We introduce gpt-oss-120b and gpt-oss-20b, two open-weight reasoning models available under the Apache 2.0 license and our gpt-oss usage policy. Developed with feedback from the open-source community, these text-only models are compatible with our Responses API and are designed to be used within agentic workflows with strong instruction following, tool use like web search and Python code execution, and reasoning capabilities—including the ability to adjust the reasoning effort for tasks that don’t require complex reasoning. The models are customizable, provide full chain-of-thought (CoT), and support Structured Outputs.
Safety is foundational to our approach to open models. They present a different risk profile than proprietary models: Once they are released, determined attackers could fine-tune them to bypass safety refusals or directly optimize for harm without the possibility for OpenAI to implement additional mitigations or to revoke access.
In some contexts, developers and enterprises will need to implement extra safeguards in order to replicate the system-level protections built into models served through our API and products. We’re terming this document a model card, rather than a system card, because the gpt-oss models will be used as part of a wide range of systems, created and maintained by a wide range of stakeholders. While the models are designed to follow OpenAI’s safety policies by default, other stakeholders will also make and implement their own decisions about how to keep those systems safe.

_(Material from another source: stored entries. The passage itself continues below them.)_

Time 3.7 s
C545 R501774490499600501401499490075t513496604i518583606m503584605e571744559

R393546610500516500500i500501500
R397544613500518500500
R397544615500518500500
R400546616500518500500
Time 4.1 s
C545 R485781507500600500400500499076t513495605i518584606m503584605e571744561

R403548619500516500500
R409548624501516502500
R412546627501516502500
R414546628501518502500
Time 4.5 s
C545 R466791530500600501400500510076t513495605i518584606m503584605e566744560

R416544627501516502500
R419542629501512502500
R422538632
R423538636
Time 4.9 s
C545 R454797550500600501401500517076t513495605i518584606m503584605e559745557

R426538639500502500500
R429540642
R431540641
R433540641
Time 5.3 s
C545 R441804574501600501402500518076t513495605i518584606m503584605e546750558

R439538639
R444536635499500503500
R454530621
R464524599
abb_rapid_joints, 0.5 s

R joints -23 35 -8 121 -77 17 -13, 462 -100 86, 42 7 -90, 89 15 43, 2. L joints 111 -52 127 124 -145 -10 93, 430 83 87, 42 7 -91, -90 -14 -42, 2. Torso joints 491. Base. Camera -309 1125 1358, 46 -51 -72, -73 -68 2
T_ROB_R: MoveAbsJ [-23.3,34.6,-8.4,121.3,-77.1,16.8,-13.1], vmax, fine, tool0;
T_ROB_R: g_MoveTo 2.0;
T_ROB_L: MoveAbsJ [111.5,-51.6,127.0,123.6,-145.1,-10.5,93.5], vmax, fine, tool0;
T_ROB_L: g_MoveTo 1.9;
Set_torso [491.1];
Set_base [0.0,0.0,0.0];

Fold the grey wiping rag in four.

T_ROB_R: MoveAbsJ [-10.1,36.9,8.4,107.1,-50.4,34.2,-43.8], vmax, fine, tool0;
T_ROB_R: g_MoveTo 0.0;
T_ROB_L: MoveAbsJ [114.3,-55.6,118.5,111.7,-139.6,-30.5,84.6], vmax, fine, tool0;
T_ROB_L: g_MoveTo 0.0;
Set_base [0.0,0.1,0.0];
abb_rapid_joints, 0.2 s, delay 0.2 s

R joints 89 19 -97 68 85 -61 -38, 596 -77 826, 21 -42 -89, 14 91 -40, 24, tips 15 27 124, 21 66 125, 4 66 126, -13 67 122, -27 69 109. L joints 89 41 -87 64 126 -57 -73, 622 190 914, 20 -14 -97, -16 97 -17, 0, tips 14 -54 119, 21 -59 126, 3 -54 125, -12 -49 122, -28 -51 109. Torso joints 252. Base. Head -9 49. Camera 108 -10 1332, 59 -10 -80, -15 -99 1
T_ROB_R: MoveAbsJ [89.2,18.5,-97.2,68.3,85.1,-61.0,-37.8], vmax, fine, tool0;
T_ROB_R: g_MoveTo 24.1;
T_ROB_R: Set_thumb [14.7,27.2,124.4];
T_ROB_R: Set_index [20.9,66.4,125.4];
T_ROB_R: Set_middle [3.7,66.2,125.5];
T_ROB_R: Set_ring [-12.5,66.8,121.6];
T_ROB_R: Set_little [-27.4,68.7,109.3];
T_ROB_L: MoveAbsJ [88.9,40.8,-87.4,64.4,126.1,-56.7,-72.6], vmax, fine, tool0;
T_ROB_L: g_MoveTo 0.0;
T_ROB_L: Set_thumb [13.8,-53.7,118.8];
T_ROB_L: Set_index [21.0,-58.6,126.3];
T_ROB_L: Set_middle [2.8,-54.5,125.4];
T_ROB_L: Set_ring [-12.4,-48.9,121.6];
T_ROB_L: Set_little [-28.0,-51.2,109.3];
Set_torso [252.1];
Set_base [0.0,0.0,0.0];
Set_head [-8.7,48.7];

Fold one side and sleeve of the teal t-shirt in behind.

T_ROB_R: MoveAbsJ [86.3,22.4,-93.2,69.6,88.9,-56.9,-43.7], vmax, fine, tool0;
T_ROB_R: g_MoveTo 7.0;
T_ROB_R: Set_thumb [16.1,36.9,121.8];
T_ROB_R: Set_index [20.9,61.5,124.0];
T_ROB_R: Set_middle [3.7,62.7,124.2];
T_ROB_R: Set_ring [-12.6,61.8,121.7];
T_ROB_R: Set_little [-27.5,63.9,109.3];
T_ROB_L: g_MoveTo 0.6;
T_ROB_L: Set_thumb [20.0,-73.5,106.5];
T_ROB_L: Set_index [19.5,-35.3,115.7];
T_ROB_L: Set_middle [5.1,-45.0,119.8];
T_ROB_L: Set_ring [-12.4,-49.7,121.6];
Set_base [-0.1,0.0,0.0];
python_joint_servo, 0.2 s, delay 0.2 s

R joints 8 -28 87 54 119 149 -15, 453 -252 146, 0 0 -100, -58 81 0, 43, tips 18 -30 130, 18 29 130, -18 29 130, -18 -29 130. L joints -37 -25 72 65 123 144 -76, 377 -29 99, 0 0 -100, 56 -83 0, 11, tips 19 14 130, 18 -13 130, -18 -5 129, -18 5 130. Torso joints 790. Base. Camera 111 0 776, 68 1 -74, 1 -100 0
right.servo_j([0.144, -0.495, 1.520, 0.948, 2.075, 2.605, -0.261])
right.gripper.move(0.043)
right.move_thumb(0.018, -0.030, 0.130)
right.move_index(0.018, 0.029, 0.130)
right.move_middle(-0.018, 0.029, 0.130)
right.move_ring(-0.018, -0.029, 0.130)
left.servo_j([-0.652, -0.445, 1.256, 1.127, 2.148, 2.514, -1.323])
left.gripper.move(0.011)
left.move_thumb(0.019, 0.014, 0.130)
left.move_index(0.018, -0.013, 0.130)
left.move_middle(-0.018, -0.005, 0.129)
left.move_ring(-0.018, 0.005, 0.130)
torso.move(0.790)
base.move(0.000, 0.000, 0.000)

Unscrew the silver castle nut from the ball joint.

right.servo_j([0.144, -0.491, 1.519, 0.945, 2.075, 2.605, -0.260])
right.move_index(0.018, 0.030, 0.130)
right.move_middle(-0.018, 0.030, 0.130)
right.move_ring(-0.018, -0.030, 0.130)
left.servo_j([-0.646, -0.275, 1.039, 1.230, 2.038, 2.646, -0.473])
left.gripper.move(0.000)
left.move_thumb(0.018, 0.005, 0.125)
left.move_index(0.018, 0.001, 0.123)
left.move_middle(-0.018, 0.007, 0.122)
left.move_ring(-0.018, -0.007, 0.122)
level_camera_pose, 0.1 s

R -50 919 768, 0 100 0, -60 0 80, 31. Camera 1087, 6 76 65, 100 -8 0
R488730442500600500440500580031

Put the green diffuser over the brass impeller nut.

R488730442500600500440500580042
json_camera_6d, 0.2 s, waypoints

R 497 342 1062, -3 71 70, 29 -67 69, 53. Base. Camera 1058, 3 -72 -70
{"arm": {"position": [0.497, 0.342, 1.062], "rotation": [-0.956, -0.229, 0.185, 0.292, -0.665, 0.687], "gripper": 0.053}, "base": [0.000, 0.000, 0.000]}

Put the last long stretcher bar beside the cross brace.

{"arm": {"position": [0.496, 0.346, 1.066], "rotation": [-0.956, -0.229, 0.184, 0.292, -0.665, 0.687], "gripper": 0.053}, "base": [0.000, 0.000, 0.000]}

We ran scalable capability evaluations on gpt-oss-120b, and confirmed that the default model does not reach our indicative thresholds for High capability in any of the three Tracked Categories of our Preparedness Framework (Biological and Chemical capability, Cyber capability, and AI Self-Improvement). We also investigated two additional questions:
- Could adversarial actors fine-tune gpt-oss-120b to reach High capability in the Biological and Chemical or Cyber domains? Simulating the potential actions of an attacker, we adversarially fine-tuned the gpt-oss-120b model for these two categories. OpenAI’s Safety Advisory Group (“SAG”) reviewed this testing and concluded that, even with robust fine-tuning that leveraged OpenAI’s field-leading training stack, gpt-oss-120b did not reach High capability in Biological and Chemical Risk or Cyber risk.
- Would releasing gpt-oss-120b significantly advance the frontier of biological capabilities in open foundation models? We found that the answer is no: For most of the evaluations, the default performance of one or more existing open models comes near to matching the adversarially fine-tuned performance of gpt-oss-120b.
As part of this launch, OpenAI is reaffirming its commitment to advancing beneficial AI and raising safety standards across the ecosystem.